'Economic development'

Citizens Bank headquarters, between two rivers in downtown Providence.

High Street Bank, founded in 1828, a precursor of Citizens Bank, in an 1898 photo. High Street established Citizens Savings Bank in 1871.

Adapted from Robert Whitcomb’s “Digital Diary’’ in GoLocal.24.com

Companies and their senior executives will always try to play states off against other in order to boost profits and thus executive compensation via friendlier tax and regulatory policies. So it is with Providence-based Citizens Bank’s apparently successful drive to get Rhode Island to give it a new tax break like the one that Massachusetts is giving to banks there. Citizens is the 14th biggest banking institution in the United States.

This involves jettisoning the current system, which bases a financial institution’s state taxes on the value of its property, payroll and sales, and letting Citizens, et al., use only sales to calculate their state corporate-income tax. This would give Citizens an effective $7.5 million tax cut.

Would Citizens move its headquarters (and perhaps some other operations, too) out of state,  say to the Boston area, without the break? Maybe eventually, which would be a disaster for Rhode Island.

The painful fact is that Rhode Island must try to be competitive with its much bigger and richer neighbor and so is at the mercy of what Bay State policymakers decide in economic matters.

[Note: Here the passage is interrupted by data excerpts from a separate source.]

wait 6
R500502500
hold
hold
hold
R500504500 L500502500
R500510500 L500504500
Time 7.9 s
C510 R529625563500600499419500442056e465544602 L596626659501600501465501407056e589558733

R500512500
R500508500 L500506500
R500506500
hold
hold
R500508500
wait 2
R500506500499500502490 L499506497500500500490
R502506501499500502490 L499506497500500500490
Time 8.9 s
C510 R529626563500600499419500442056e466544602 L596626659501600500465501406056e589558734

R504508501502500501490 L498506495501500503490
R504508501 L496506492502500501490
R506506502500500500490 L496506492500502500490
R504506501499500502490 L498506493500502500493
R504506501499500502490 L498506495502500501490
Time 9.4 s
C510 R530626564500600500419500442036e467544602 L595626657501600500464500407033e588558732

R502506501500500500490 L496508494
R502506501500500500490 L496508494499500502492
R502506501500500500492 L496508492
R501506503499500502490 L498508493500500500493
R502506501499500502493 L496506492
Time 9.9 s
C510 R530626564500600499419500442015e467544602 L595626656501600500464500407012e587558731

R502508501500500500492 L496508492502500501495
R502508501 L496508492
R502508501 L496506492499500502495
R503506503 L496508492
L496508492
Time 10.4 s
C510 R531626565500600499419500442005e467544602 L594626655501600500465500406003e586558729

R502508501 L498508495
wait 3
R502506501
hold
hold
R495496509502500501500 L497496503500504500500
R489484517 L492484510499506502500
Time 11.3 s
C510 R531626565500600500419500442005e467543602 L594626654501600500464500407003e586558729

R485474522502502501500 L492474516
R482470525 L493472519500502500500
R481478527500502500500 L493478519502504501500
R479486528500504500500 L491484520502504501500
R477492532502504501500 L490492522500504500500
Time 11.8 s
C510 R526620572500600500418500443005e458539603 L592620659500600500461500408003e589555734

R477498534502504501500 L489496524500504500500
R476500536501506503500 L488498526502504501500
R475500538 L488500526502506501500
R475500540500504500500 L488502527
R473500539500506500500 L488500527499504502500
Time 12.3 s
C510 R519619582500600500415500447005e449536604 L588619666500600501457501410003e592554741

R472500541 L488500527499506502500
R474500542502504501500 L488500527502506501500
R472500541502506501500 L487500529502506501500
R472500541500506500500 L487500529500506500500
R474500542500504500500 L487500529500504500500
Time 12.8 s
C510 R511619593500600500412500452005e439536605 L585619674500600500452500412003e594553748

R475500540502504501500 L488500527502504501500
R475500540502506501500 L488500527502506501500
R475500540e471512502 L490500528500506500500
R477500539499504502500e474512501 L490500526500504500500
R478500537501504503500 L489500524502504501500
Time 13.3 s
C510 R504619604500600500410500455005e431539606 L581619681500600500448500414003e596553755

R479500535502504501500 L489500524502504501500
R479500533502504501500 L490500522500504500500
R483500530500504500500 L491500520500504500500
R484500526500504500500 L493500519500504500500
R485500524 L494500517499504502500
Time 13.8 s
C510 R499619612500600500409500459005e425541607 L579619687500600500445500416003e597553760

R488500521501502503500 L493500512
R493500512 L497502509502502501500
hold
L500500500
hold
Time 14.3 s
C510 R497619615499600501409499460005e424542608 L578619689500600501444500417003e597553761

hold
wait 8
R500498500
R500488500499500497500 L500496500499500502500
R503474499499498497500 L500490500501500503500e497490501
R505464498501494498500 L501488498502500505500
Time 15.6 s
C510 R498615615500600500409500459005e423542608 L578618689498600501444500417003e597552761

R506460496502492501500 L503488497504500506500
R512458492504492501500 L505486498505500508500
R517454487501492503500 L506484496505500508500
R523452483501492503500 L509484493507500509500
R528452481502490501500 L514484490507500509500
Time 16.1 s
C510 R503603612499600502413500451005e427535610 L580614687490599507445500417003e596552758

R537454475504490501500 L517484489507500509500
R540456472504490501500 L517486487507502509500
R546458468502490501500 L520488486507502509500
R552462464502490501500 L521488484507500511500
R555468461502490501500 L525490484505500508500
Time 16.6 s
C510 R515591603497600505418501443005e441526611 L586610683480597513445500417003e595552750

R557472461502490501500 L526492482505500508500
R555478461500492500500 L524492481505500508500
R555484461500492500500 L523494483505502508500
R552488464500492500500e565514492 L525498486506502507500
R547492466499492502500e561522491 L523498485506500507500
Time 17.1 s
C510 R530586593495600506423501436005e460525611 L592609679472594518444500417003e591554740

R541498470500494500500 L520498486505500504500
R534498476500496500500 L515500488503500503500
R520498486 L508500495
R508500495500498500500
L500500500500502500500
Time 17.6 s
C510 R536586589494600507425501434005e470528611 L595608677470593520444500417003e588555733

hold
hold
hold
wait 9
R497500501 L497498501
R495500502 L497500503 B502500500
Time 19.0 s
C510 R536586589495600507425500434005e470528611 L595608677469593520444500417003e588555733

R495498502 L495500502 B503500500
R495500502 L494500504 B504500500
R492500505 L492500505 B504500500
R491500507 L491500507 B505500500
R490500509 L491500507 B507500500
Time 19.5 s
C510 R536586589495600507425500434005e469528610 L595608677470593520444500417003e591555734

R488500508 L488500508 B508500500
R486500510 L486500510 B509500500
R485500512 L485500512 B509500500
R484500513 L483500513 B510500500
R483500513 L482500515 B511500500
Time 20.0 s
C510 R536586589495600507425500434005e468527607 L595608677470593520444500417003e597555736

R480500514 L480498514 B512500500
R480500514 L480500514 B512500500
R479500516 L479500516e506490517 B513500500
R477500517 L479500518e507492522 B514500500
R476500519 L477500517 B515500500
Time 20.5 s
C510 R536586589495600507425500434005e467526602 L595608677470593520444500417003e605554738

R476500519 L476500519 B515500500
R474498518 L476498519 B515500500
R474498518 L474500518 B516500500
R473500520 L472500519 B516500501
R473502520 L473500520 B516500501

Much of what constitutes states’ economic-development policies is simply paying big companies to stay.

I increasingly believe that corporate-income taxes should be abolished and the loss of money to be offset by higher personal-income taxes. In the end, people, not some inorganic entity called a business, pay taxes, and the effort to avoid corporate taxes leads to what is in effect bribery of public officials through campaign contributions, etc.